Pierre, un jeune prêtre ouvrier, est nommé au sein d’une mission d’un quartier pauvre de la ville de Sagny, dans la banlieue parisienne des années 1950. Après son travail à l’usine, il épaule le père Bernard dans l’aide apportée aux habitants du quartier et à tous les hôtes de passages: trouver un logement pour une ou plusieurs nuits, obtenir un travail pour un père de famille depuis trop longtemps au chômage, offrir un repas modeste mais réconfortant. Mais bientôt, usé par ces tâches quotidiennes qui ne paraissent pas avoir de fin et qui l’éloignent de sa relation à Dieu, le père Bernard annonce à Pierre qu’il va quitter la mission.

Assurément Dieu et les hommes sont au cœur du sujet des Saints vont en enfer. Cesbron brosse tout d’abord à ce titre un portrait plein de justesse des prêtres ouvriers, mettant en avant à la fois leur force et leur fragilité. Chargés de faire découvrir Dieu aux habitants les plus défavorisés de la ville, leur intégration complète dans la « vraie » vie de tous les jours (par leur travail à l’usine notamment) ainsi que l’aide apportée à tous ceux frappant à leur porte se fait en effet au détriment de leur mission évangélique. Ne trahissent-ils pas ainsi leur vocation première, qui est avant tout de diffuser la Parole de Jésus-Christ ? C’est une des questions centrales, récurrentes, qui se pose tout au long du récit.

Les Saints vont en enfer est donc un roman de la foi et du doute, mais de façon plus large on peut dire que c’est aussi un roman de l’engagement. Henri, le farouche militant communiste, personnifie cet engagement idéologique, qui fait le pendant à la foi religieuse des prêtres ouvriers. Ces hommes d'action, partagés entre enthousiasme et abattement, s'interrogent constamment sur leur capacité à changer le monde et sur l'utilité de leurs combats.

Le roman est aussi une sorte de chronique sociale, portant sur la frange d’une France délaissée par le développement économique. Les baraquements sordides que décrit Cesbron (et loués par ce qu’on appellerait aujourd’hui sans doute des « marchands de sommeil ») ne sont pas très loin de faire penser aux bidonvilles bien connus à l’époque. Les prêtres y rencontrent un concentré des maux qui s’abattent sur le Quart-Monde : enfance battue, alcoolisme, prostitution, chômage.
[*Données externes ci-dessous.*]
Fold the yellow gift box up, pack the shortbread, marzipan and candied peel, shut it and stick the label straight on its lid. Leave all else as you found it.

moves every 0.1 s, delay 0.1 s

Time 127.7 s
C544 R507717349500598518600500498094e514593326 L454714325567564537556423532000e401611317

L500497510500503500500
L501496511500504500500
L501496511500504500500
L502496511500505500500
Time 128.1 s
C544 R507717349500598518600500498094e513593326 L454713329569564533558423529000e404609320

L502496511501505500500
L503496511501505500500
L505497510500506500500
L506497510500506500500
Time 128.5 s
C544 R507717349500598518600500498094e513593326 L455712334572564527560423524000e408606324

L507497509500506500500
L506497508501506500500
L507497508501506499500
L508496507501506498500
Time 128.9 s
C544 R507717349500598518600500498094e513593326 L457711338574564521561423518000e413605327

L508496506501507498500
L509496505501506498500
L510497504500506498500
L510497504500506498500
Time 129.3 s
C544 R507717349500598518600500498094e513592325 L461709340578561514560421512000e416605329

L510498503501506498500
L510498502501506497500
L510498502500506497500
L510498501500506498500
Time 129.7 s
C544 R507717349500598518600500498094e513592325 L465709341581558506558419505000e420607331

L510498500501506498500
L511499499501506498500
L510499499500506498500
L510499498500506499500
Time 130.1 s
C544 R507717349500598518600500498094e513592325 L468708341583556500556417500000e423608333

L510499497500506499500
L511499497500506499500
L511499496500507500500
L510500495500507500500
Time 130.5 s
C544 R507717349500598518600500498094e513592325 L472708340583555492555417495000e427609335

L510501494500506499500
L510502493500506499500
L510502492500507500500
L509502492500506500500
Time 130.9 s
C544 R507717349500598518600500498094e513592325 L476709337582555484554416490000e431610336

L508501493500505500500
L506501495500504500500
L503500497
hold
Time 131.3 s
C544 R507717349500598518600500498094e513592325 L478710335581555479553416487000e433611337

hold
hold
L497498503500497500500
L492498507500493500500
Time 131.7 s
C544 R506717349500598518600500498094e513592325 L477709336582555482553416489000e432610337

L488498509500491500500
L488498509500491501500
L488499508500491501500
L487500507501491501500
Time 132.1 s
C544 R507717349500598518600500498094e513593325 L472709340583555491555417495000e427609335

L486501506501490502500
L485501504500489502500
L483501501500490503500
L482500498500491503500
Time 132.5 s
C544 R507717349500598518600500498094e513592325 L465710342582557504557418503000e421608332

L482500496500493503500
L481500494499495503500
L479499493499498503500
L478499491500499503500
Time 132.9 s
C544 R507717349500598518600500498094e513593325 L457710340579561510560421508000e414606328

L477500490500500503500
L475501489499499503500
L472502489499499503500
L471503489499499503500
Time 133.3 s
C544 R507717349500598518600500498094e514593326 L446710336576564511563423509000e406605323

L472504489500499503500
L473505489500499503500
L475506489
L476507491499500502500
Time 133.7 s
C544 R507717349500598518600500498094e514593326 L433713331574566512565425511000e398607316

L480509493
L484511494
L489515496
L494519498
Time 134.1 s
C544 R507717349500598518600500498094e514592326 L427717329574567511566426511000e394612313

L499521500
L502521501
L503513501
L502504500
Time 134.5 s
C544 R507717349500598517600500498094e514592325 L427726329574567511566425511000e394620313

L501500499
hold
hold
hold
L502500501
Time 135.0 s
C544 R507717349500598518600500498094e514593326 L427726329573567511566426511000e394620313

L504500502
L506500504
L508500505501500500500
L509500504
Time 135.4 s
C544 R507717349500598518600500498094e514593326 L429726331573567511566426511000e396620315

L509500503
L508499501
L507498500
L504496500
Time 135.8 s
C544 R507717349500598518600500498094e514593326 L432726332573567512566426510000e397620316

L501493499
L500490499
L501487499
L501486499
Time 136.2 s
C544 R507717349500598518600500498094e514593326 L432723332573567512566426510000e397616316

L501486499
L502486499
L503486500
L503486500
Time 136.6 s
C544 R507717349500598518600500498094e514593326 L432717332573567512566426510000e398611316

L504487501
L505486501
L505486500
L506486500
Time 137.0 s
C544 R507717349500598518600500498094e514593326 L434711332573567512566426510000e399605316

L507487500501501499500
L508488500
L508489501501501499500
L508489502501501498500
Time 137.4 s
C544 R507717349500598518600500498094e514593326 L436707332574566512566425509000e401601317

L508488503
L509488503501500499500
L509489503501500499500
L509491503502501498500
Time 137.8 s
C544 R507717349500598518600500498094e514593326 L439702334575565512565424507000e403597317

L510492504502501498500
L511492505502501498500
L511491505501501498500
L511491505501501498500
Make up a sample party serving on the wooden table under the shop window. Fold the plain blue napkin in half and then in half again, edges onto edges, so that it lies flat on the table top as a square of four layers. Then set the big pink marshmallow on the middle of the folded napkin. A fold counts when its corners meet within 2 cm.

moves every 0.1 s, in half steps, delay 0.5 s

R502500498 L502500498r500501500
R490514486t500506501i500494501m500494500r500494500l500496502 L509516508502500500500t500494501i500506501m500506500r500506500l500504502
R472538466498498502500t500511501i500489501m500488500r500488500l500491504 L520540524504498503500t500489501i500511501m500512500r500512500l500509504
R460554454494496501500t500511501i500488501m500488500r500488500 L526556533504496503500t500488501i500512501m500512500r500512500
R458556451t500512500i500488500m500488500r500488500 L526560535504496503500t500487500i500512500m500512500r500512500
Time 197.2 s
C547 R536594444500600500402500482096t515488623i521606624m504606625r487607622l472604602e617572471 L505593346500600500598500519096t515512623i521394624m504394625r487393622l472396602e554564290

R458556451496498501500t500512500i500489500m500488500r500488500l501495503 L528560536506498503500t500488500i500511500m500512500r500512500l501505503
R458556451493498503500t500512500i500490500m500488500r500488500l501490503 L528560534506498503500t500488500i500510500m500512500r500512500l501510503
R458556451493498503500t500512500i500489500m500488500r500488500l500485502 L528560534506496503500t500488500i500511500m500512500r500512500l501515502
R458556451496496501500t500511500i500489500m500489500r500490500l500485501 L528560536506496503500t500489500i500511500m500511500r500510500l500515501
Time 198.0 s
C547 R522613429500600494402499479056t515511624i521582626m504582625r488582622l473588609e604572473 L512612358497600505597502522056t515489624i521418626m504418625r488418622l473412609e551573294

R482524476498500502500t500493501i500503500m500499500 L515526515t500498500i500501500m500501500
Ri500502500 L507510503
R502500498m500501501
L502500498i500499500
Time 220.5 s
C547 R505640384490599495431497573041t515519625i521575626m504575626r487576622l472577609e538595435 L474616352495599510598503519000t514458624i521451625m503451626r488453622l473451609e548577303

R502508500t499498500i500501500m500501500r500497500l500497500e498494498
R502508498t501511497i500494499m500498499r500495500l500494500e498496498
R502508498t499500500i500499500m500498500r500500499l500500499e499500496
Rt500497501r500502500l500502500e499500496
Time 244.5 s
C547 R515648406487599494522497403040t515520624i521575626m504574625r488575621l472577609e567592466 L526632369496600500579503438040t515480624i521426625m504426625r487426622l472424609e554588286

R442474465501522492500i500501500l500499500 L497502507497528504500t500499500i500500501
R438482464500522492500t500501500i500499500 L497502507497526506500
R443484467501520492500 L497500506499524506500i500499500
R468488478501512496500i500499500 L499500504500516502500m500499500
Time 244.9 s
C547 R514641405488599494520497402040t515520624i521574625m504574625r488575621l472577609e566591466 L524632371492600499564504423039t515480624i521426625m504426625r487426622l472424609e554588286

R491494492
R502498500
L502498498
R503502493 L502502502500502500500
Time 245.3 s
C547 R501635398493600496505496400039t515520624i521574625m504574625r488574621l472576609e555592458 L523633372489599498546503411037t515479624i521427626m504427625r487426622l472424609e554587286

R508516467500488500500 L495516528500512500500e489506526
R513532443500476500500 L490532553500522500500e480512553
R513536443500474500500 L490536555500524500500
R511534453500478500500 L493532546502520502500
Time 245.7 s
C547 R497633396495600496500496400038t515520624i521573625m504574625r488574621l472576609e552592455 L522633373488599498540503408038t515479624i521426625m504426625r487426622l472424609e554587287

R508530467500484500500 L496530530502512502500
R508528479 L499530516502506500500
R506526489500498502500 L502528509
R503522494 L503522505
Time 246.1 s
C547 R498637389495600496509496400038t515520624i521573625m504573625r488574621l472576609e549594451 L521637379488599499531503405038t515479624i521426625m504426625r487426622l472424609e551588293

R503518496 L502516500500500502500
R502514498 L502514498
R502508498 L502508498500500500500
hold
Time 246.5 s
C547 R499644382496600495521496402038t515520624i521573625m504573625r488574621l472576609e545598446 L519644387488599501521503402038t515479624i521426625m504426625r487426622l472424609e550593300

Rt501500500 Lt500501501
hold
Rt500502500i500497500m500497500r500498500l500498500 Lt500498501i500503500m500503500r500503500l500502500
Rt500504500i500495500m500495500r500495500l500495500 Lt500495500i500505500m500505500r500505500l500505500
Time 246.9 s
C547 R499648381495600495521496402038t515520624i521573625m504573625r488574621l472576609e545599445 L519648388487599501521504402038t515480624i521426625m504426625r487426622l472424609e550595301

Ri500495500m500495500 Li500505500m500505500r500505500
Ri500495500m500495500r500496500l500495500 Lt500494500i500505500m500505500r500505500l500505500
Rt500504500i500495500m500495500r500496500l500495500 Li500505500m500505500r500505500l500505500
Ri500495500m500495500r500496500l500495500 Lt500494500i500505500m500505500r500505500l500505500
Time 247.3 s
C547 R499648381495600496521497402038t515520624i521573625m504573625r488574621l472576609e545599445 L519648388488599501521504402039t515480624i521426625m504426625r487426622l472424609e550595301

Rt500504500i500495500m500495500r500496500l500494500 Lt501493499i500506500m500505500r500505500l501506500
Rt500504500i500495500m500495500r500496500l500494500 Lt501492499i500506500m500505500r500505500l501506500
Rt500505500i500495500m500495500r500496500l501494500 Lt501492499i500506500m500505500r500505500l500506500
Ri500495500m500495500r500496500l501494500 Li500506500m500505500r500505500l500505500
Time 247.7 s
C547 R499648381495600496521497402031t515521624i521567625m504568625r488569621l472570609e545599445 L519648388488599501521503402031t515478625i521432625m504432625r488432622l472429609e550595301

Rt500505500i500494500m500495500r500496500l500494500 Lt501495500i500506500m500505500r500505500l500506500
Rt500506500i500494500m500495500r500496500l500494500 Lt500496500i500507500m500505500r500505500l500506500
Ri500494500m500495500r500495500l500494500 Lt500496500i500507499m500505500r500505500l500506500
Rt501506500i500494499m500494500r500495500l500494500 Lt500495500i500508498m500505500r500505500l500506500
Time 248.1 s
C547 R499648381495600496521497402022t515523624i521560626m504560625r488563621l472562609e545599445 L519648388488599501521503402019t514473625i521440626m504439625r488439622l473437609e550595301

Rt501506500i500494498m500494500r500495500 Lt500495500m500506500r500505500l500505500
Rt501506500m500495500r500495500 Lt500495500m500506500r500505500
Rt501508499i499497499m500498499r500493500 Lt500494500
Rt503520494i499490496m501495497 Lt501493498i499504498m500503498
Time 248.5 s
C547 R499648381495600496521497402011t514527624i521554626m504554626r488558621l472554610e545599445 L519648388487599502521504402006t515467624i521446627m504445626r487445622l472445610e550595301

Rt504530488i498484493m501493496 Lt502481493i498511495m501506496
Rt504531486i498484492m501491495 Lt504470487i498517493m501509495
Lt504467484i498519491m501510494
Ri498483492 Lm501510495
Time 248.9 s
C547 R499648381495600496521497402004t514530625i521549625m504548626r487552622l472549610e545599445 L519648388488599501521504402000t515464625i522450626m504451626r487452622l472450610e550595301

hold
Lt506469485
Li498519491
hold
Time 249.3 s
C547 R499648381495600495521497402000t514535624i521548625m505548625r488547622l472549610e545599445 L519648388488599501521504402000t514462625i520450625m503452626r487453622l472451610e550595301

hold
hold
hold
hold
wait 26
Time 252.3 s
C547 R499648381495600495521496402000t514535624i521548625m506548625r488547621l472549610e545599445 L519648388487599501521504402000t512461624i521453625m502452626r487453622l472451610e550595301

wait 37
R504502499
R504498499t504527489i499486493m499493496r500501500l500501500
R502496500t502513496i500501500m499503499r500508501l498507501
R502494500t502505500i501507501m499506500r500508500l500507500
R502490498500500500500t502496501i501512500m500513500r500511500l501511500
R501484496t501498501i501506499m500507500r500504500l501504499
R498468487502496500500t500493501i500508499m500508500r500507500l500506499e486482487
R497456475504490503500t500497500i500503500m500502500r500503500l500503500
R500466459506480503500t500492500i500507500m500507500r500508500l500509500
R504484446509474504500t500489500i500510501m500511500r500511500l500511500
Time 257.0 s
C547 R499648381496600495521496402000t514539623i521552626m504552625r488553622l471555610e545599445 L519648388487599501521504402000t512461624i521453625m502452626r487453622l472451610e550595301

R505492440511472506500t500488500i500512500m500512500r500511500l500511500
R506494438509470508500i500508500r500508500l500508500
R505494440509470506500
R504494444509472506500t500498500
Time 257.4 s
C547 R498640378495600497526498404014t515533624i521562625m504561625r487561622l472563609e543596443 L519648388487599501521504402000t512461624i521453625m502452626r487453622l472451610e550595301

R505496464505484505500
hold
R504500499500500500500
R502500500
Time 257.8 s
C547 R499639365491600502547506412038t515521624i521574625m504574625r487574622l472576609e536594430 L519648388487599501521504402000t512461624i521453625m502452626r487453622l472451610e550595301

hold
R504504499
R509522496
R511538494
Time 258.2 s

La littérature de Cesbron n’est pas exempt de défaut, Les Saints vont en enfer en montrent un certain nombre. On pourra trouver entre autre que les personnages, dans leur représentation, sont assez archétypaux (le prêtre, le militant communiste, l’enfant battu, le chômeur...). De même, les effets utilisés par Cesbron pourront paraître parfois faciles (par exemple les prénoms, lourds de symboles chrétiens, donnés aux personnages principaux : Pierre, Madeleine, Étienne, Jean...).

Mais cela n’affecte en rien la débordante et lumineuse humanité de Cesbron. Il se dégage en effet une tendresse, une empathie immense pour les hommes et les femmes dépeints dans Les Saints vont en enfer. Cesbron ne fait certes pas abstraction de leurs défauts et de leurs faiblesses. Il met l’accent sur leur détresse, en appelle à la solidarité, à la fraternité, à l’espoir, mais aussi à la révolte. L’auteur catholique en profite pour se positionner clairement du côté d’une Église débarrassée de son organisation, d’une Église au plus près de la vie. Le style des Les Saints vont en enfer s’avère quant à lui d’une grande fluidité, grâce aux dialogues, dialogues de confrontation, vifs, enlevés ou dialogues faisant la part belle à l’émotion.

Dans mon parcours de lecteur, Gilbert Cesbron tient une place particulière. L’œuvre de cet auteur m’a en effet profondément marqué à l’époque où j’ai croisé sa route, notamment à travers Les Saints vont en enfer. C’est peu dire que j’étais plutôt inquiet de le relire tant d’années après. Si j’ai été parfois agacé, comme je l’ai dit, par les effets un peu faciles et par une prose qui peut paraître désuète, il émane encore du roman une très grande force, qui fait sans doute des Saints vont en enfer une des œuvres majeures de Gilbert Cesbron.